Psychische Störungen bei Kindern und Jugendlichen sind weiter verbreitet als man denkt. Gemäss der WHO (2001) weist eines von fünf Kindern eine psychische Störung oder Verhaltensauffälligkeit auf. Die Schule spielt dabei eine entscheidende Rolle, denn dort kommen neue Parameter hinzu wie zum Beispiel Strukturen, die vorgegeben werden, Lern- und Leistungsdruck oder soziale Interaktionen mit Gleichaltrigen. Oft werden Auffälligkeiten dann zum ersten Mal sichtbar oder fallen merklich ins Gewicht. Psychologisches Coaching im Schulhaus kann dabei helfen, viele dieser Probleme leichter aufzufangen.

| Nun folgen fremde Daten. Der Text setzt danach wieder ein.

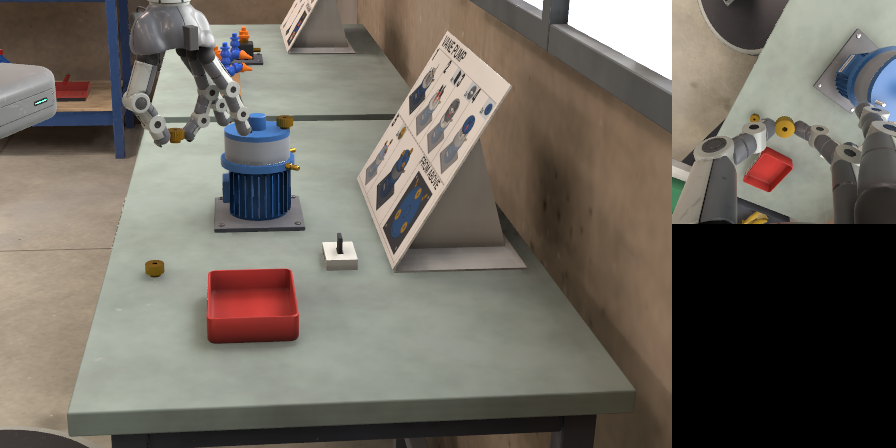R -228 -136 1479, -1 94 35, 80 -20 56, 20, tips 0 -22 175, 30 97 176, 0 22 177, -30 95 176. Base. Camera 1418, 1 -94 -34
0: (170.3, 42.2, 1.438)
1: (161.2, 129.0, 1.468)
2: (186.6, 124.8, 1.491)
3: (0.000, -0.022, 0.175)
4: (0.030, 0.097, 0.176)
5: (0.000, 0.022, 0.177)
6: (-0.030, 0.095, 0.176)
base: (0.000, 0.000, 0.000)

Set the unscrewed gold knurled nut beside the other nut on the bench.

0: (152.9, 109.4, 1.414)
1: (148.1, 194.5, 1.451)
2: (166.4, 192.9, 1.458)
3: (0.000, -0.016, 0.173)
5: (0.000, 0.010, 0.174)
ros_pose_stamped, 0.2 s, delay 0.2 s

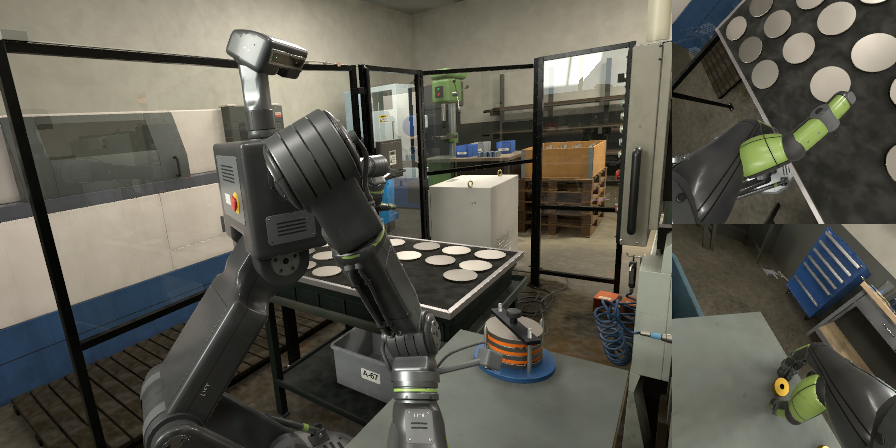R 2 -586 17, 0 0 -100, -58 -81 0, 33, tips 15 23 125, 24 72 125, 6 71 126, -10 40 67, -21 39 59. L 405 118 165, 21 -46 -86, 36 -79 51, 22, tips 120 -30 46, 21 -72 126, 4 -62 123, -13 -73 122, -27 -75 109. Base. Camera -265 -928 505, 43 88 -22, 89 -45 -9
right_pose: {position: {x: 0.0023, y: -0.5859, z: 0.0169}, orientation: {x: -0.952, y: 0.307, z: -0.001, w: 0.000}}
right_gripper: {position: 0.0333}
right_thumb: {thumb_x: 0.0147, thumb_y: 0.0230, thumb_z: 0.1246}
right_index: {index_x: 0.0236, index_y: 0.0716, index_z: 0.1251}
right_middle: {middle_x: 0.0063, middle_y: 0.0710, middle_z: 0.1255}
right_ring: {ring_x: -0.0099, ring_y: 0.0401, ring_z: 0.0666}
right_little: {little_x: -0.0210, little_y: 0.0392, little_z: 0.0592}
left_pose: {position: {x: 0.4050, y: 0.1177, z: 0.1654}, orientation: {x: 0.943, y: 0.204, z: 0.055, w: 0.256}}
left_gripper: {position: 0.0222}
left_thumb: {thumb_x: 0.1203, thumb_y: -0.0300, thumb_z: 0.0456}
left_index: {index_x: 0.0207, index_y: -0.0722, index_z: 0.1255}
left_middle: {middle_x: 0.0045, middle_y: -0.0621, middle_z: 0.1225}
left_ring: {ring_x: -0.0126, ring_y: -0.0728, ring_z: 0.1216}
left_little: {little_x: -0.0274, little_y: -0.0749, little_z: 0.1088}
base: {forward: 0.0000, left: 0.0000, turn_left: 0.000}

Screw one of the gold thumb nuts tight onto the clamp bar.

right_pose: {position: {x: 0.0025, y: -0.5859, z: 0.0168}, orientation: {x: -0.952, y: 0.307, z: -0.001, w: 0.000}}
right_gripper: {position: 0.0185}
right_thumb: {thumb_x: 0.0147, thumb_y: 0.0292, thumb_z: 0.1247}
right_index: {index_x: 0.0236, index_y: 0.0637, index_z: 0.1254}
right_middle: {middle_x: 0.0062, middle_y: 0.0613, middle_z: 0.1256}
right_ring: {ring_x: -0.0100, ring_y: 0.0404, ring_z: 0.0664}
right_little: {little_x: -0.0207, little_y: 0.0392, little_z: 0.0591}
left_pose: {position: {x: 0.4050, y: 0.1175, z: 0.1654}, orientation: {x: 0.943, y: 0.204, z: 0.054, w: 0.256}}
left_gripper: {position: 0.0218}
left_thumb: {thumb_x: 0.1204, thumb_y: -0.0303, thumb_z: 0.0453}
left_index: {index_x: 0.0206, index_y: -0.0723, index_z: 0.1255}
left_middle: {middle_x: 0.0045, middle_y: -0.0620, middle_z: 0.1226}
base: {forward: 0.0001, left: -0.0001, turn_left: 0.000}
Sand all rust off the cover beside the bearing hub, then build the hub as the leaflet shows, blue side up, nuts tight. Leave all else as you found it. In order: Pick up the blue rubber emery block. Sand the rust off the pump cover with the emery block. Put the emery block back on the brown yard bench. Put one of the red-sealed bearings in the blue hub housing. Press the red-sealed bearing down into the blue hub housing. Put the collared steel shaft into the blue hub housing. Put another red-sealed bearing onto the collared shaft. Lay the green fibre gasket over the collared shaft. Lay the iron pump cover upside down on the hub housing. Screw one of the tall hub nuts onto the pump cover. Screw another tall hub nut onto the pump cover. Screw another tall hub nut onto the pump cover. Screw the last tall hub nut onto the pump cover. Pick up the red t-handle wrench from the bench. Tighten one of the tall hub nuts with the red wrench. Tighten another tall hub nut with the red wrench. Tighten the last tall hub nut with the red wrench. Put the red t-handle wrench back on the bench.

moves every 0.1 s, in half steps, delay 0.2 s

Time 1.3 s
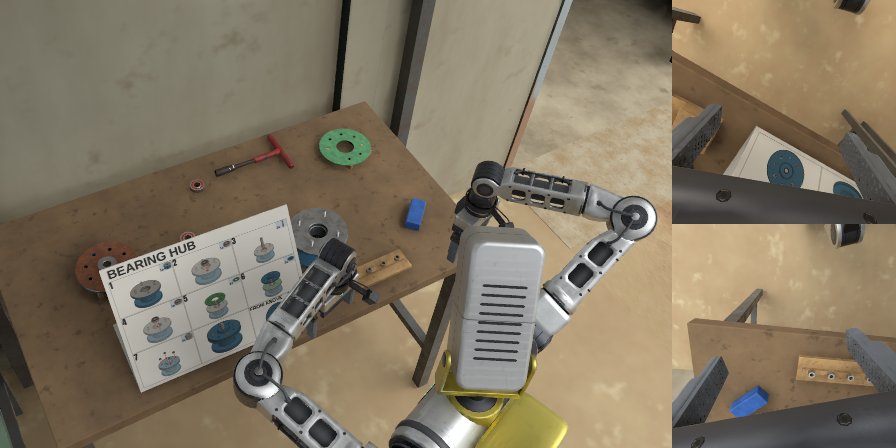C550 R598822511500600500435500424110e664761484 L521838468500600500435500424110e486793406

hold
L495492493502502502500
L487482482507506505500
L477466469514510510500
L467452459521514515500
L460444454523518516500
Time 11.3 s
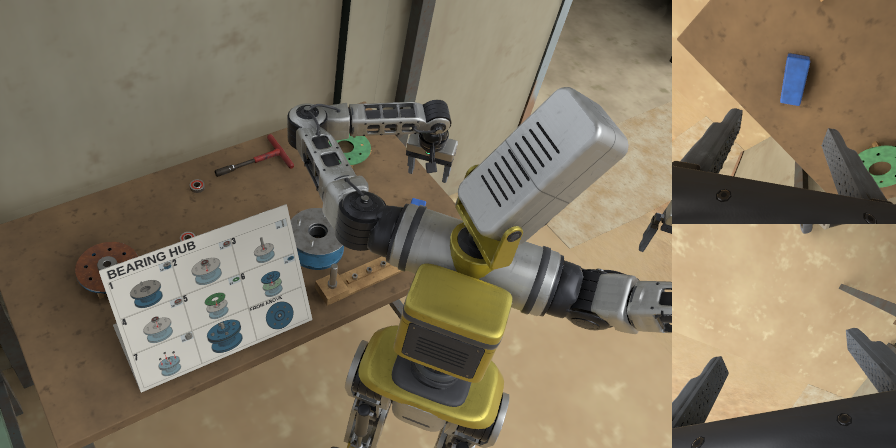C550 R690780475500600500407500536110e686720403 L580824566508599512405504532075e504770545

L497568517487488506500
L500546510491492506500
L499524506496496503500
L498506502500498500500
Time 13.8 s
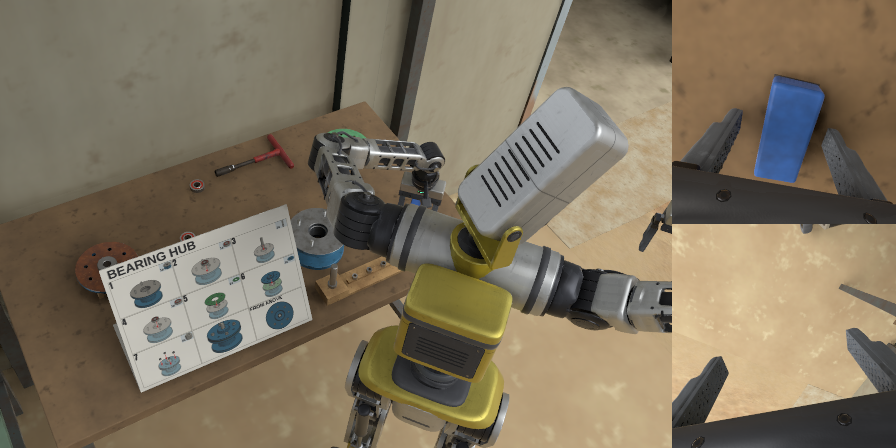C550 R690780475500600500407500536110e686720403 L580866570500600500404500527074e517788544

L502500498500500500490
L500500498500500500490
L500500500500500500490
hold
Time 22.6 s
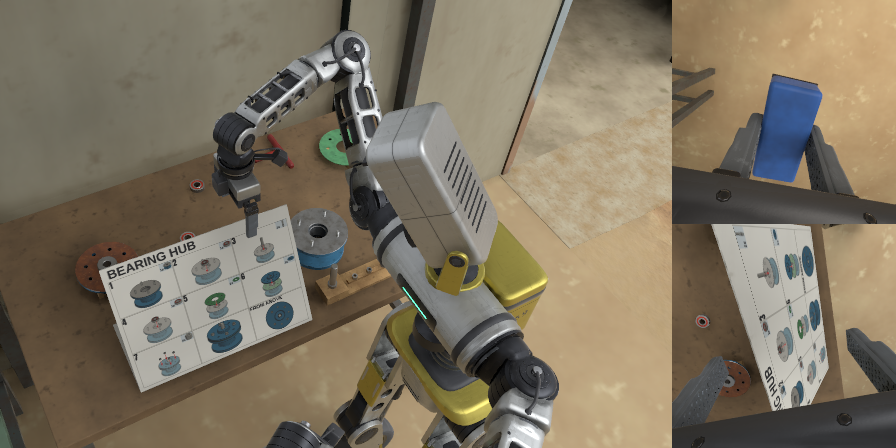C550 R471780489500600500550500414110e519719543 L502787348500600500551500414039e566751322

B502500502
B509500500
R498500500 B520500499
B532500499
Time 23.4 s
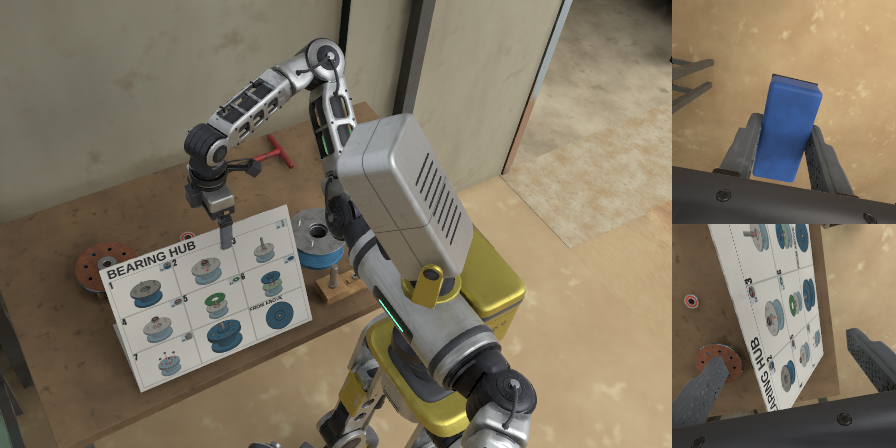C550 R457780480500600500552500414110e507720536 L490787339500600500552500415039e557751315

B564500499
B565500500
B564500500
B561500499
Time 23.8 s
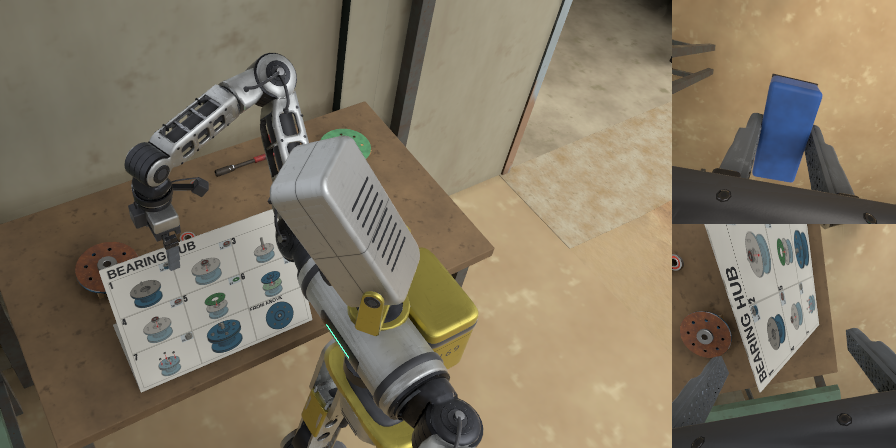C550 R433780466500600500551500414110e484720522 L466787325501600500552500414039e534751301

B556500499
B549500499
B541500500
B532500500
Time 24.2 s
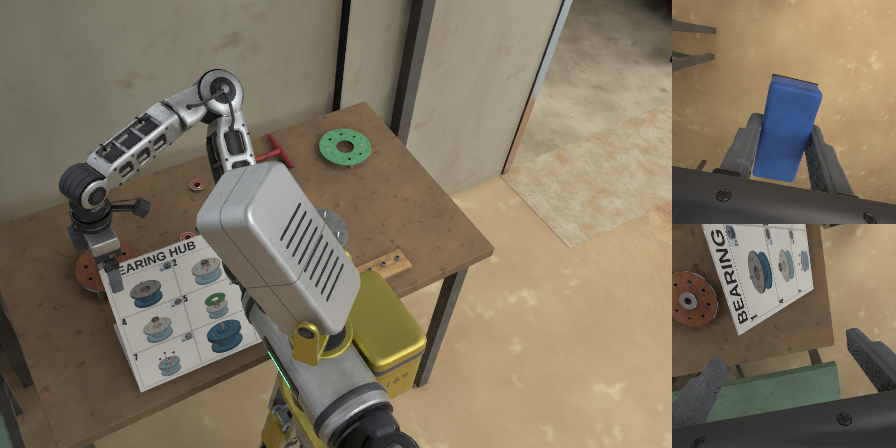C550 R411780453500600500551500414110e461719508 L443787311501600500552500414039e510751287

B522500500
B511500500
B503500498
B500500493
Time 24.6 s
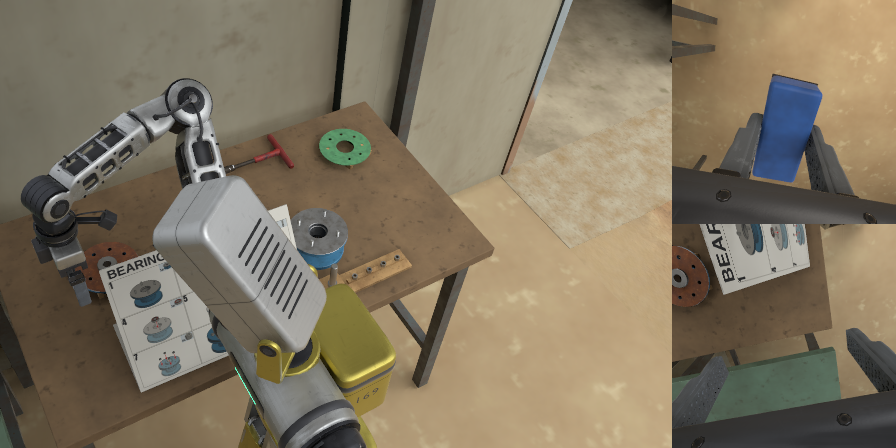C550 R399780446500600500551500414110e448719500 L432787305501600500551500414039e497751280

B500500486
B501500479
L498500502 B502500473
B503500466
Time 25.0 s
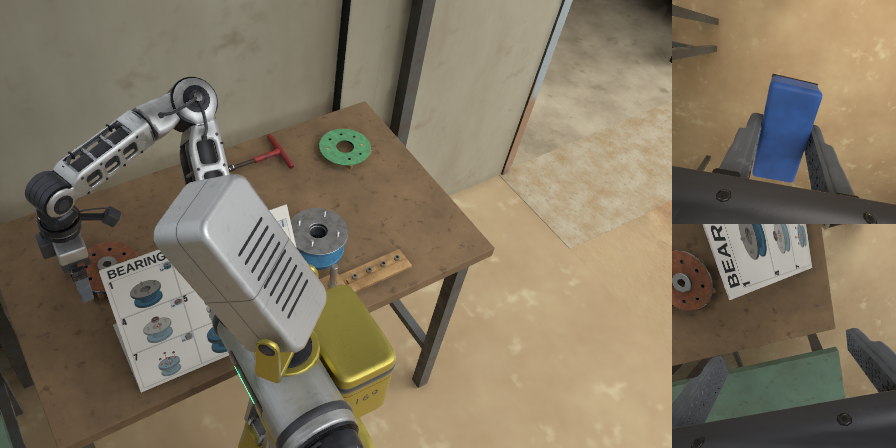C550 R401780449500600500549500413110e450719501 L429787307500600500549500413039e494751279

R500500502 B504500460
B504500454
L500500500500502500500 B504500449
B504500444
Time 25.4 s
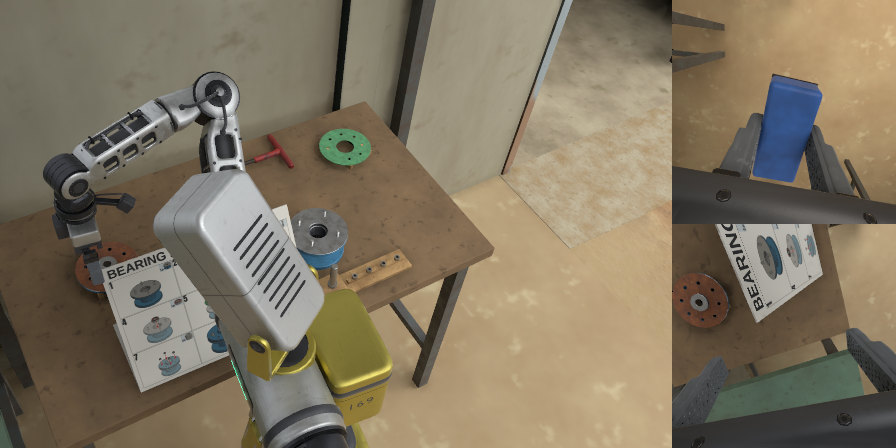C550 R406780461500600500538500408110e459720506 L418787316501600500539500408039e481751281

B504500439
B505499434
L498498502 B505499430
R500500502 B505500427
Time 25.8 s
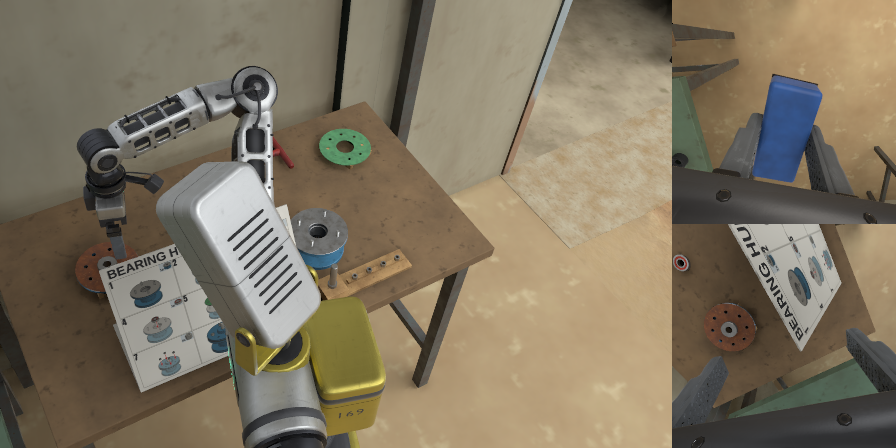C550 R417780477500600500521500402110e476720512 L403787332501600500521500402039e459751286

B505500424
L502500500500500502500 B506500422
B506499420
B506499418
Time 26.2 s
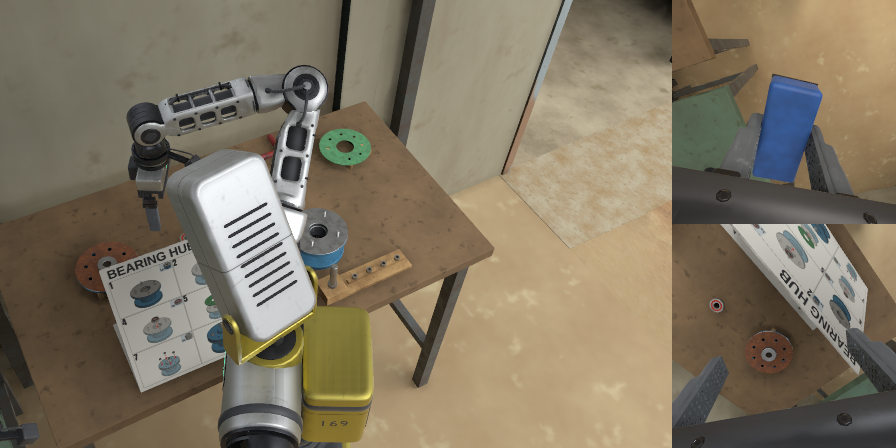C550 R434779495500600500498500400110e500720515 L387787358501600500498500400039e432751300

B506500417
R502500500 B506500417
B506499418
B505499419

Von Andrea Kramer, Kinder- und Jugendpsychologin am IAP Institut für Angewandte Psychologie

Der Schulalltag stellt die unterschiedlichsten Anforderungen an Kinder, und nicht immer gelingt es ihnen, diese mühelos zu erfüllen. Als Folge davon fühlen sich manche Kinder im Schulumfeld unwohl. Das kann sich neben körperlichen Stresssymptomen auch in anderen Dingen zeigen, wie zum Beispiel in Schwierigkeiten beim Einhalten von Regeln und Abmachungen, in sozialen Unsicherheiten, in Schüchternheit und Ängstlichkeit oder aber in lautem und forderndem Verhalten. Julia hat sich zum Beispiel dem Unterricht einfach entzogen: «In mir drin sind Schmetterlinge und die Schule ist grau und langweilig». Das Mädchen ist gerade erst in die 4. Klasse gekommen. Der Schulalltag macht ihr jedoch zu schaffen. Julias Lehrerin fiel auf, dass sich das Kind immer mehr zurückzog, nicht nur in den Pausen und im Klassenverband, sondern auch in den Schulstunden. Julia wirkte abwesend und unzugänglich. Sie schien in ihrer eigenen Welt zu sein. Eigentlich war sie eine gute Schülerin, aber durch regelmässige Absenzen bekam sie wichtige Informationen nicht mit und hinkte immer mehr hinter den anderen her, sowohl im sozialen Bereich, als auch beim Schulstoff. So lief sie Gefahr, den Anschluss zu verlieren, und ihre Lehrerin wusste nicht, wie sie ihrer Schülerin helfen konnte.

Kinder im Unterricht
In der Schule werden Verhaltensauffälligkeiten oft zum ersten Mal richtig erkannt.

Coaching im Schulalltag

Es gibt im Schulumfeld verschiedene Angebote, die Julias Lehrerin in Absprache mit den Eltern hätte nutzen können. Sie entschied sich aber, einen neuen Weg zu gehen und das Psychologische Coaching im Schulhaus auszuprobieren. Dieses Angebot bewegt sich an der Schnittstelle zwischen Schulsozialarbeit, Schulpsychologischem Dienst, Schulischer Heilpädagogik und Psychotherapie. Das Psychologische Coaching im Schulhaus findet während der Schulzeit direkt vor Ort statt, das heisst direkt im Klassenzimmer, auf dem Pausenplatz oder im Hort. Damit erhalten die Kinder eine individuelle Begleitung genau dort, wo sich ihre Schwierigkeiten zeigen. «Das psychologische Coaching fokussiert auf die Zusammenarbeit mit der Lehrperson und dem betroffenen Kind und eröffnet neben der pädagogischen auch eine psychologische Sichtweise auf das problematische Verhalten», erklärt der Kinderpsychologe Marcel Schär. Als Initiator des Projekts sieht er klare Abgrenzungen des Angebots zu anderen. Während im Psychologischen Coaching im Schulhaus Kind und Lehrperson im Mittelpunkt stehen, konzentrieren sich andere Angebote wie zum Beispiel die Sozialarbeit mehr auf die Interaktion zwischen Kind und Eltern. Eine Begleitung des Kindes im Unterricht ist dabei nicht vorgesehen.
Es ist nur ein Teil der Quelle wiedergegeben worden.